Les Français se sentent épiés en permanence, à la merci d’un système de tracking digne des films de James Bond. Via leur téléphone mobile d’abord : 64% pensent que leurs échanges sont enregistrés lorsqu’ils téléphonent à un particulier, 74% supposent que leurs SMS personnels sont stockés, et 80% se font la même idée sur leurs emails. Face à cette mise sur écoute, un quart se disent très inquiets, tandis que 45% le sont « un peu », 30% ne s’en préoccupent pas vraiment. 

Notre panel d’internautes interrogées par le Web Lab de l’agence Treize Articles entre dans un groupe de « résignés », inquiètes pour la forme mais conscientes de ne pas pouvoir lutter contre « la fin du secret ». « Le privé ne l’est plus vraiment », déclare l’une, « même avec des codes ou des mots de passe », ajoute une autre. Pas question pour autant de se priver de Facebook ou de Twitter pour ces utilisatrices chevronnées : « On sait qu’avec Internet il y a des risques, mais de toute façon, c’est notre mode de communication. »

Une surveillance officielle acceptée

Deux instances supérieures planent sur cette collecte de données : les entreprises privées et les autorités. Le débat sur l’article 13 et l’affaire de la NSA planent sans aucun doute sur les réponses de nos sondés, qui pensent pour 57% d’entre eux que les informations concernant leurs achats en ligne sont enregistrées et transmises à des organismes officiels de surveillance. Cette « surveillance » fantasmée sur les sites de e-commerce mais aussi sur les réseaux sociaux et des emails apparaît utile pour plus de la moitié des répondants, qui estiment qu'elle permet de lutter efficacement contre des organisations criminelles. Ultime paradoxe, 70% des sondés pensent que cette surveillance met gravement en danger les libertés individuelles.

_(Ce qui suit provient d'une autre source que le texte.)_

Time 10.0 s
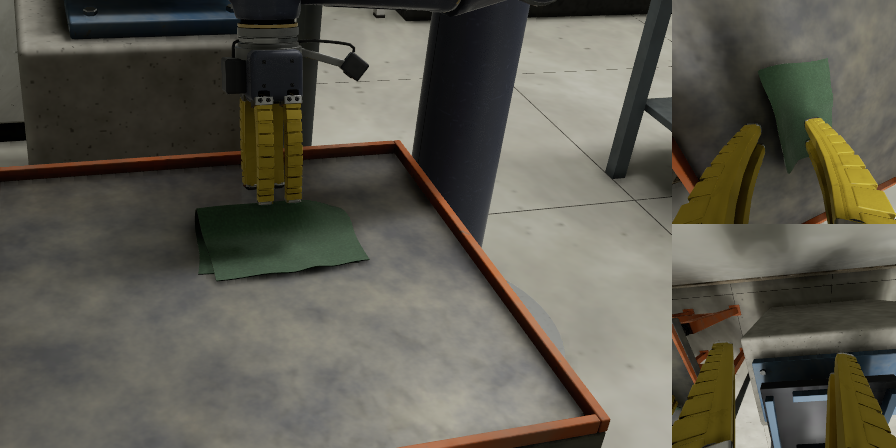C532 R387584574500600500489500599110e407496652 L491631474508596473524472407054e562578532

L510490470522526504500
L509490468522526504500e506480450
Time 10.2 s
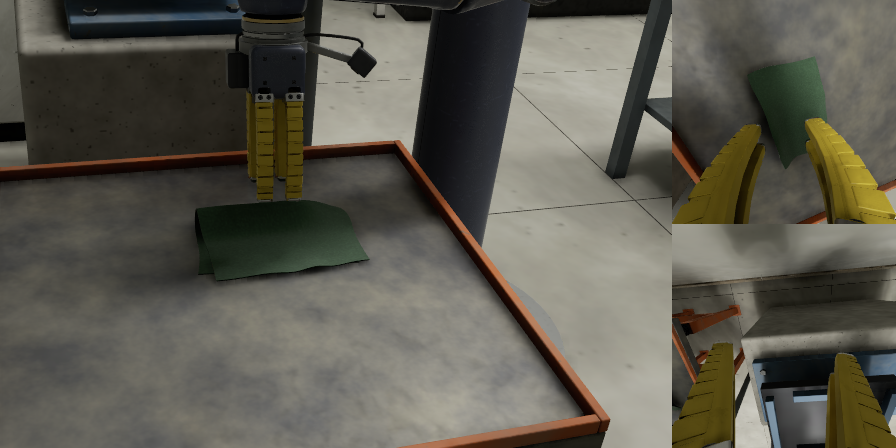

Le flicage commercial toléré

En outre 81% sont persuadés que les sites sur lesquels ils achètent transmettent leurs données personnelles à d’autres sociétés privées et semblent s'y résoudre. Rompus aux usages du e-commerce nos internautes ne se formalisent plus : « J’ai tout à fait confiance et de toute façon il ne faut pas se leurrer, les informations sont vendues ou données », certaines préfèrent cibler leurs achats et partage de données sur certains sites, affichant parfois une trop grande confiance dans certaines marques et dans nos institutions : « Nos données sont très bien cryptées pour être protégées des pirates par Google, Facebook, LinkedIn et consorts… » déclare l’une, « On a la CNIL, C’est un organisme français qui protège la vie privée et nous permet d’effacer les données indésirables. » Belle illusion quand on sait que Facebook et Google sont les champions de l’utilisation des données de leurs utilisateurs à des fins commerciales. Quant à la CNIL, elle dispose de bien peu de pouvoir pour s’attaquer à la collecte internationale de nos données. 

Le vrai du faux

Vos conversations sont stockées et enregistrées lorsque vous téléphonez à un particulier avec un mobile.
Faux. Ce serait bien trop coûteux !  

Vos SMS envoyés à des particuliers sont enregistrés et stockés.
Vrai. Pour une certaine durée. Vos données de géolocalisation également. Mais les opérateurs français ne sont pas censés les consulter ni les utiliser. Ces informations peuvent être fournies par les opérateurs aux autorités juridiques ou administratives dans le cadre d’une enquête.

Vos emails envoyés à des particuliers sont stockés et enregistrés.
Vrai, si vous avez un compte Gmail : Google lit vos emails et les scanne à la recherche de mots clé pour vous envoyer des publicités ciblées ou « contextuelles ». À noter qu’il ne s’agit pas d’une lecture cursive mais d’un scan d’ordinateur. Les fournisseurs français ne sont pas équipés apriori pour ce type d’utilisation, ce qui ne signifie pas qu’ils ne pourront pas le faire un jour. Il est de plus en plus difficile de croire au droit à l’oubli sur Internet quand on sait que des sociétés sont déjà chargées d’archiver les pages Facebook existantes pour recueillir des données commercialement exploitables.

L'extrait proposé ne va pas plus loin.